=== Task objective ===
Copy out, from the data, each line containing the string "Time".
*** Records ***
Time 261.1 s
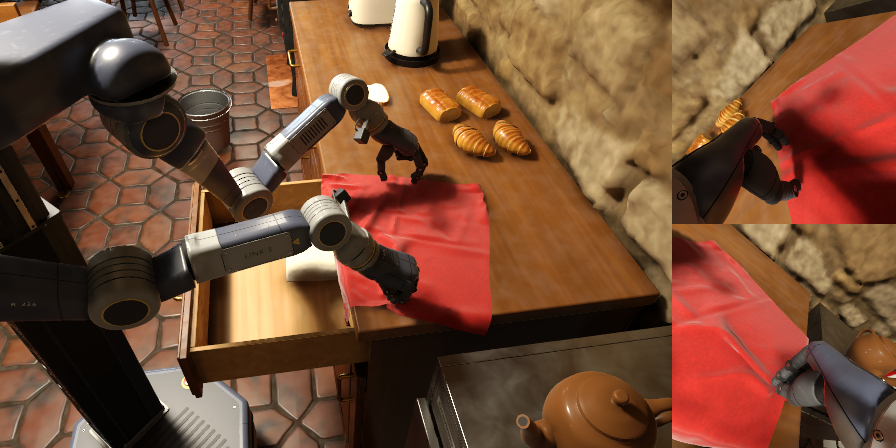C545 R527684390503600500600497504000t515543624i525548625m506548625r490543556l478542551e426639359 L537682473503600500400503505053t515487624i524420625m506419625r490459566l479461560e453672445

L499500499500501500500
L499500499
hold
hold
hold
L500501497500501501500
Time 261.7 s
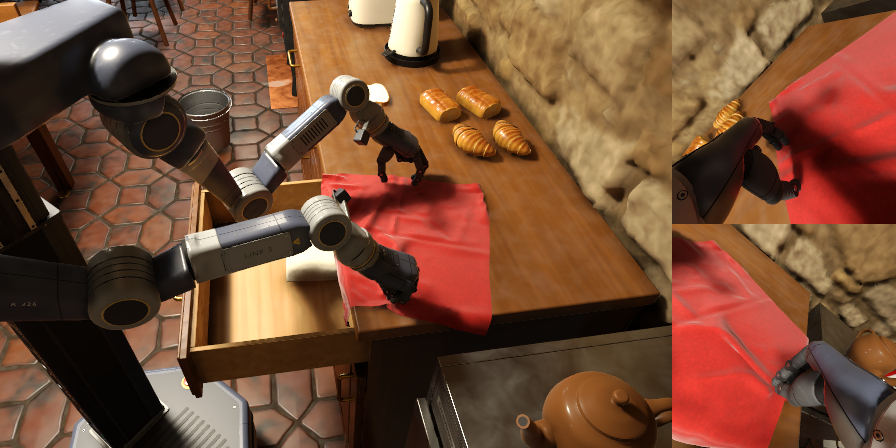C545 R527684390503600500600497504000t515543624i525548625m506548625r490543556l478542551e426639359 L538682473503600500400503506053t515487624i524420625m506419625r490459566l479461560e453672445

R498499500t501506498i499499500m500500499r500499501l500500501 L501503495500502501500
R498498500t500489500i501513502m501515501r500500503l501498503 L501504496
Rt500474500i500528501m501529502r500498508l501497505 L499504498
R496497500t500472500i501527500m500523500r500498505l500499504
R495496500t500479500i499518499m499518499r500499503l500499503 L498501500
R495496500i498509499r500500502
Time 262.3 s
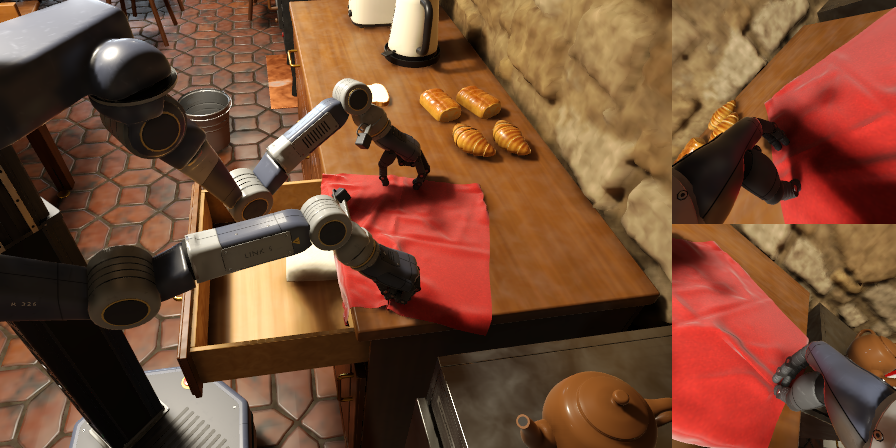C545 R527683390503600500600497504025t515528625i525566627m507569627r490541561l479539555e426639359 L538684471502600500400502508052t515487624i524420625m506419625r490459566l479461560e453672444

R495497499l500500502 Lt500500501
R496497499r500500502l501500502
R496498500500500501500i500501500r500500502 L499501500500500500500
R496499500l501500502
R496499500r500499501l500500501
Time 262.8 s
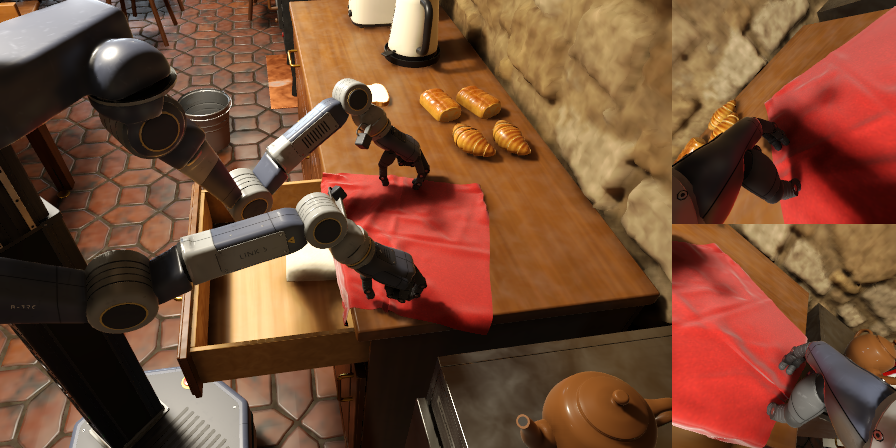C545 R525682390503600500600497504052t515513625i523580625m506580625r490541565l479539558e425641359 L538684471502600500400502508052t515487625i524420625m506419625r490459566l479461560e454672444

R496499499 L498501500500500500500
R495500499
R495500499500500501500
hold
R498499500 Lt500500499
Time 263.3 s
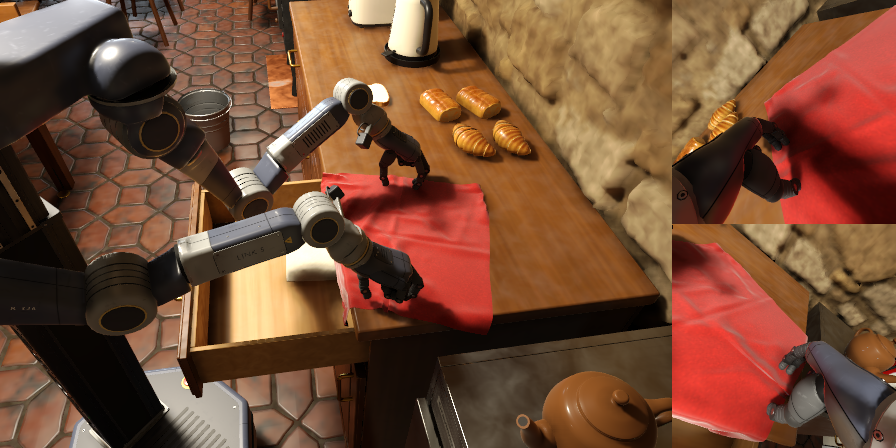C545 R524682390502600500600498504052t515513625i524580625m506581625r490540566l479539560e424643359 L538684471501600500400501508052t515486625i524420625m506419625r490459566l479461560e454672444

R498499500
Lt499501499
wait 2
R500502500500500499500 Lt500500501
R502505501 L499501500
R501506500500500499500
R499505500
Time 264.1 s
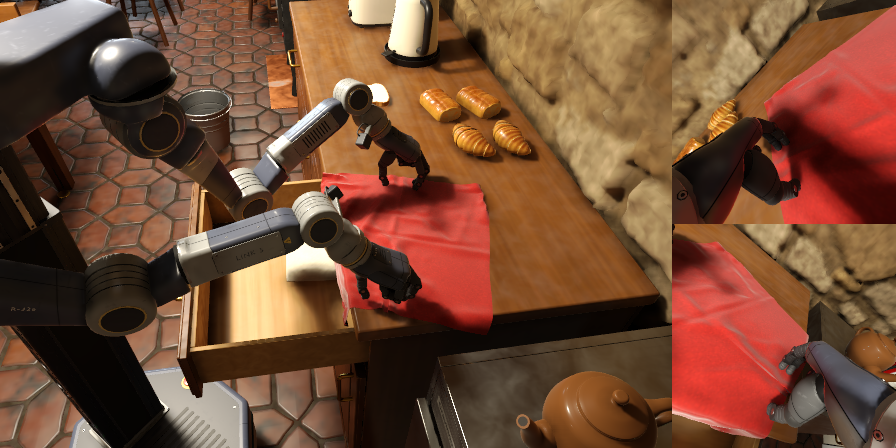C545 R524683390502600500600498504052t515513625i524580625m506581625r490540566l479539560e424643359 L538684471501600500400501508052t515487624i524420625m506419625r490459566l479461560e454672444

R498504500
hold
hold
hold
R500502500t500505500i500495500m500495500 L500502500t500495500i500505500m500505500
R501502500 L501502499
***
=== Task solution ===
Time 261.1 s
Time 261.7 s
Time 262.3 s
Time 262.8 s
Time 263.3 s
Time 264.1 s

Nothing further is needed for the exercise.